What should I do with household trash, garbage and leaves?

  • Recycle glass, plastics, aluminum, used motor oil, and other recyclable materials at the recycle igloos nearest you. Take your non-recyclable trash to a licensed landfill.
  • Compost.  Start a compost pile. You can compost most organic material including leaves, grass clippings and vegetables, etc. The compost will provide excellent nutrients for gardens.
  • See your community’s waste hauler or town manager about leaf collection, if you can't compost them.

No Open BurningMy neighbors burn trash in barrels regularly. Should it continue unreported?

To repeat: Burning trash in burn barrels is illegal. Since 1968, Delaware has prohibited the burning of trash by individual property owners, and by commercial, industrial, and governmental facilities.
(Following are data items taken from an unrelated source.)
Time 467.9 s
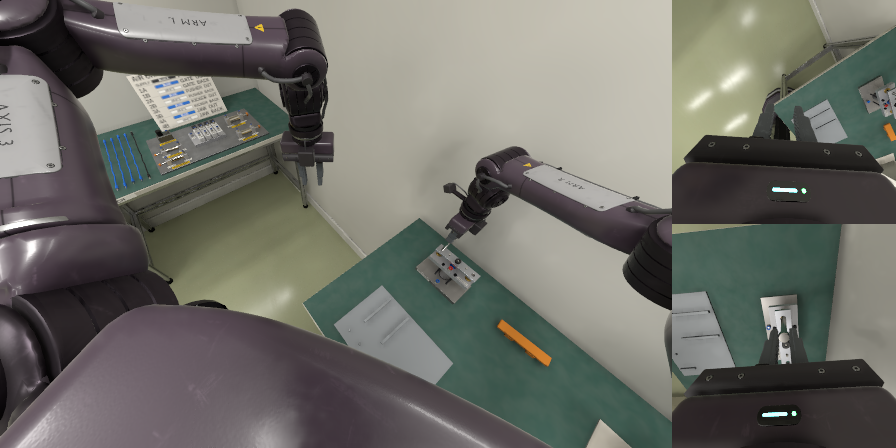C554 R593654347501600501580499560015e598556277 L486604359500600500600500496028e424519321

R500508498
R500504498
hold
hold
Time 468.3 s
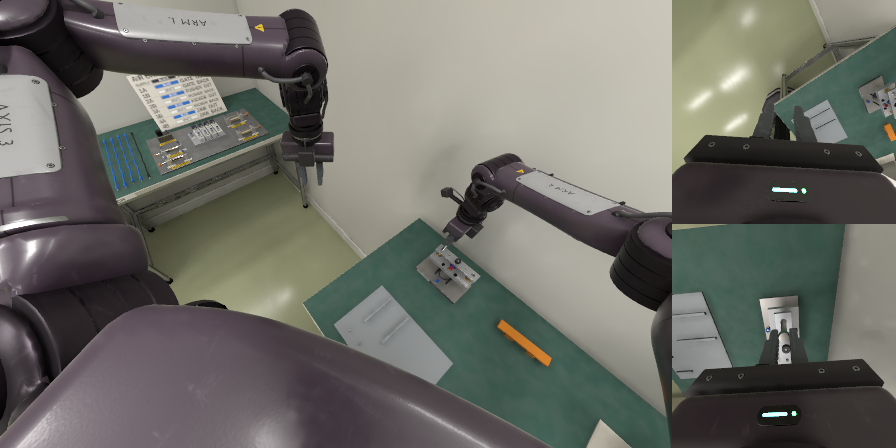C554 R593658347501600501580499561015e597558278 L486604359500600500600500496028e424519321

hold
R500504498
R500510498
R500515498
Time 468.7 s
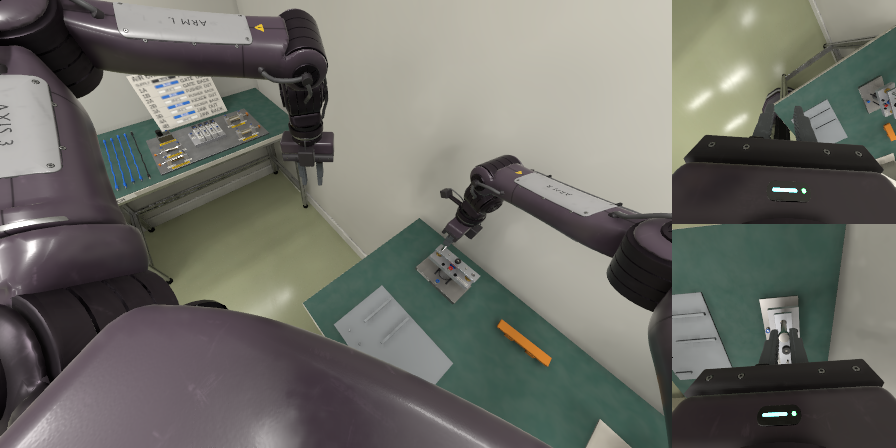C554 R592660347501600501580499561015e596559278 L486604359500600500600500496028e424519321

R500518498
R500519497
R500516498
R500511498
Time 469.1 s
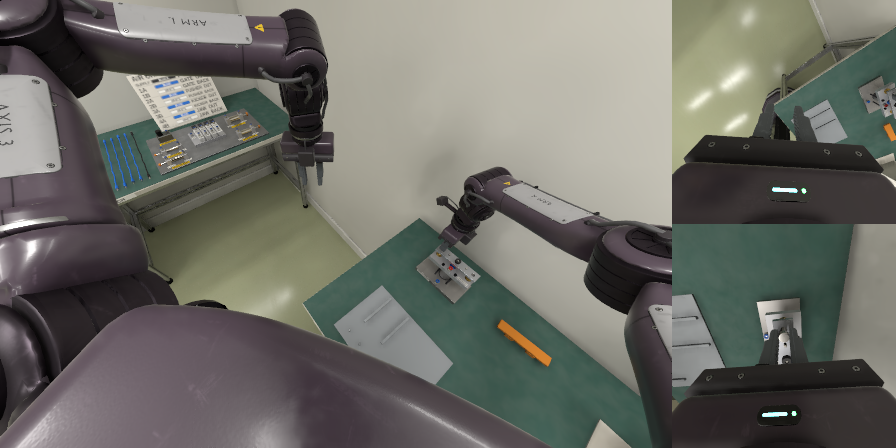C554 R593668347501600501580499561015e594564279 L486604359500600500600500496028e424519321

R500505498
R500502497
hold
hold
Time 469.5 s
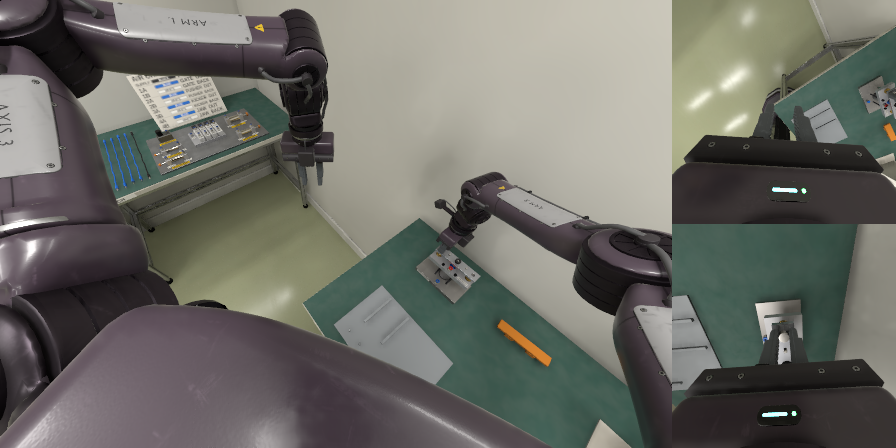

Since burn barrels operate at relatively low temperatures typically 400 to 500 degrees Fahrenheit inefficient combustion occurs. This leads to very high levels of particulate matter, carbon monoxide, and other toxic chemicals. Indeed, burning trash in burn barrels especially products such as plastics, rubber, and other synthetic materials generate extremely toxic air pollutants.

An EPA study has also shown that trash/garbage burning emits "furans" and other deadly chemicals (such as dioxin) and "heavy metals" including lead, cadmium, chromium, etc., some of which are known to cause structural damage in the heart and associated muscle tissue in both adults and fetuses.

So if you’re aware that neighbors, or anyone else in Delaware, is flouting the state’s open burning regulations, civic conscience calls for reporting them. Violators also will be targeted by DNREC’s Environmental Protection Officers. Penalties range from $50-$500, plus a possible criminal record with conviction. To report illegal burning, citizens can call the 24-hour Open Burning Hotline at 1-800-662-8802. Verizon cell phone customers can call toll-free #DNR.